Advice on How to Understand Your Credit Score

Your financial well-being is greatly impacted by your credit score. They are so crucial, in fact, that a whole business is dedicated to tracking and reporting your credit score.

What does that three-digit number actually signify, then? In a word, it demonstrates to lenders how responsibly you handle your debt and finances in general.

You are viewed as a “good” credit risk if you pay your bills on time and don’t have a lot of debt. This makes it simpler to obtain loans, credit cards, or a mortgage and, while doing so, secure the lowest interest rates. Your credit outlook won’t be as favorable if you frequently fall behind on your payments or have large credit card balances.

Understanding how your credit score functions doesn’t require you to be a genius. For more information on credit reporting and scoring, see our simple guide.

Issuance of credit reports

Experian, Equifax, or TransUnion provide credit reports and credit ratings. Your credit report is created by these three organizations using data from your creditors.

What to anticipate on your credit report is as follows:

  • Information about you personally, such as your current and previous addresses, Social Security number, and employment history.
  • A list of all of your credit accounts, along with their balances, payment histories, and most current activity
  • Public documents relating to debts, including foreclosures, bankruptcies, and wage garnishments
  • The number of times in the past two years that you have applied for fresh credit.

There’s a chance that your credit reports from the various credit bureaus won’t match. You might find information on one of your reports that isn’t included on the other two because lenders can choose which bureaus they report to.

Credit scores in numerical order

Your credit score is determined using all the data in your credit report. Your FICO score, which most lenders use to determine your creditworthiness, is based on five distinct factors:

1. Payment history (35% of the total) – A higher score is earned by paying on time. Damage from late payments, past-due or overdrawn accounts, bankruptcies, and liens can be severe.

2. Debt-to-credit ratio (30%) – Also known as “revolving utilization,” this ratio measures how much debt you have in relation to your total credit limit.

Since a smaller ratio typically equates to a higher score, your desired usage ratio should ideally be less than 10%. Your score will suffer if you are close to, or at, your limit on several cards.

Your utilization ratio may be calculated rather easily. Obtain a copy of your credit report and make a list of all of your credit card accounts, including the credit limits and outstanding balances for each. Closed accounts should not be included.

Next, total up all of your credit lines and outstanding balances. You should have two different figures that show how much you owe overall and how much credit you have received. The third step is to divide your total balance by the sum of your credit line, multiply the result by 100, and then convert the result to a percentage.

This sample will help you understand how it functions. Suppose you owe $1,500 on your credit cards but have a $25,000 credit limit overall. The math would seem as follows:

$1,500 ÷ $25,000 = .06

.06 x 100 = 6%

As you can see, your credit score benefits from the credit utilization, which is 6 percent. To find out what your utilization ratio is with each of your creditors, you may also perform this calculation separately for each card. In either case, this will offer you a solid picture of how risky a borrower you are to lenders.

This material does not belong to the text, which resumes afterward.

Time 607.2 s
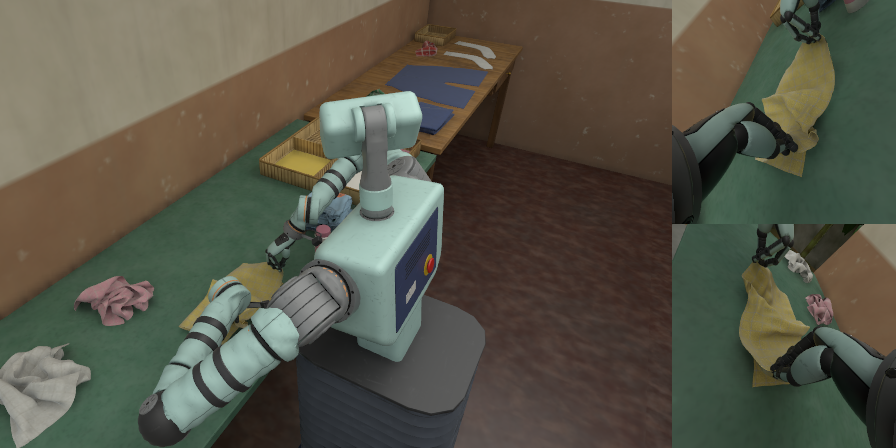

Last but not least, don’t assume that if you paid in whole each month, your utilization ratio would be zero. Even if you pay your payment in full each month, you’re likely to have a balance if you’ve used your card at all in the previous 30 days because the number that appears on your credit reports is the same as the balance from your most recent statement.

1. Length of credit history (15%) – This reveals how long you’ve used credit and how you’ve previously handled your money. Keep older accounts open even if you don’t use them because the longer your credit history is the better.

2. New credit accounts and inquiries (10%) – This category comprises accounts you’ve opened recently as well as credit-related enquiries from businesses. While credit inquiries are recorded on your credit report for two years, they are only taken into account for the first 12 months for calculating your credit score. If you’re going to apply for new credit, spread out the queries over time to lessen the effect they will have on your score.

3. Credit Diversification (10%) – Having credit cards is an excellent way to develop credit, but lenders also want to see that you can handle other sorts of debt, such mortgages and installment loans.

Don’t ignore the state of your credit.

You should monitor your credit just as creditors and credit bureaus do. The three credit agencies’ credit reports should be reviewed by you at least once a year to look for errors, according to experts. Do not wait to dispute any inaccuracies you uncover in order to have them corrected.

In the end, you are accountable for your credit score. Making the grade is a test you take your entire life and are regularly graded on. Making responsible credit and payment utilization routine can help you maintain a high credit score.